The Holocaust loomed large over his childhood: it was constantly spoken about at home. Arnold had lost around twenty relatives. “The Holocaust had been part of my life… We lost cousins, aunts, uncles,” said Spielberg in 1993.

In fact, Spielberg learnt numbers from a Holocaust survivor who was being taught English by his grandmother. Using his concentration camp tattoo, “He would roll up his sleeves and say, ‘This is a four, this is a seven, this is a two’,” said Spielberg to The New York Times. “It was my first concept of numbers.”

In The Fabelmans, Spielberg goes a little into the antisemitism he experienced as a teenager. The bullies call Sammy ‘Bagleman’ and beat him up for being Jewish. But arguably he holds back. In reality, Spielberg found his experiences at his northern California high school “hell on earth”.

It was Spielberg’s award-winning 1993 Holocaust film, Schindler’s List, which helped him further resolve some of the issues he had been feeling about his heritage: “The experience of making Schindler’s List made me reconcile with all of the reasons … I hid from my Jewishness,” said Spielberg in 2017. “And it made me so proud to be a Jew.”

Love of cinema

The Fabelmans is as much a love letter to cinema as it is a love letter to Spielberg’s family – the director literally says so in a short introductory clip that’s played before the film begins.

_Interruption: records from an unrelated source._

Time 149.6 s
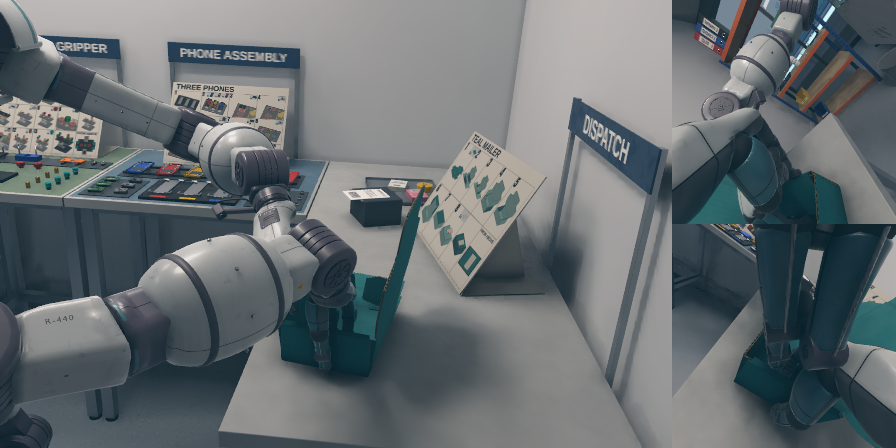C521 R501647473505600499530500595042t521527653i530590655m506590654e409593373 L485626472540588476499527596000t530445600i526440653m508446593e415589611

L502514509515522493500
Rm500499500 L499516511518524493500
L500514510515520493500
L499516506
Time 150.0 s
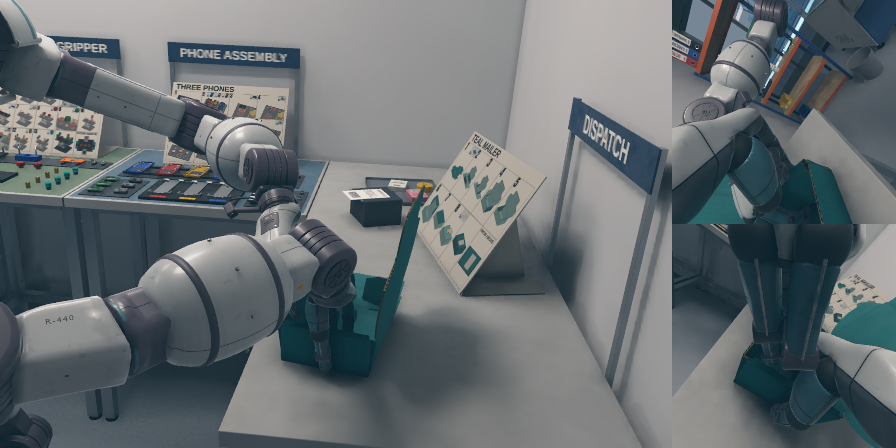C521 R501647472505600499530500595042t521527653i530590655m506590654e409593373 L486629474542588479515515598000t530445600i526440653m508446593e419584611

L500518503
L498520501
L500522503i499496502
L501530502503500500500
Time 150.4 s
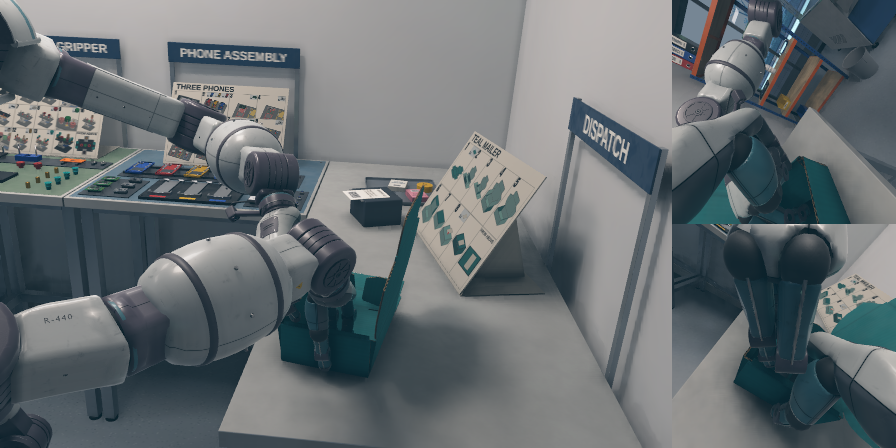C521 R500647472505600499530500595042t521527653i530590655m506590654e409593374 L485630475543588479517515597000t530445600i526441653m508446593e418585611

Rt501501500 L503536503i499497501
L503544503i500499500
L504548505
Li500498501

It’s about how cinema has been there from the beginning for Spielberg; how his life has been defined by what a camera can capture.

Long before his films began to impact the public, they had been impacting the people in his life: from his father who worried about his son’s serious “hobby”, to his friends and classmates who were asked to act in them, to his mother, whose relationship with Bernie was exposed by one of them. The film’s tagline, “capture every moment”, drives the point home.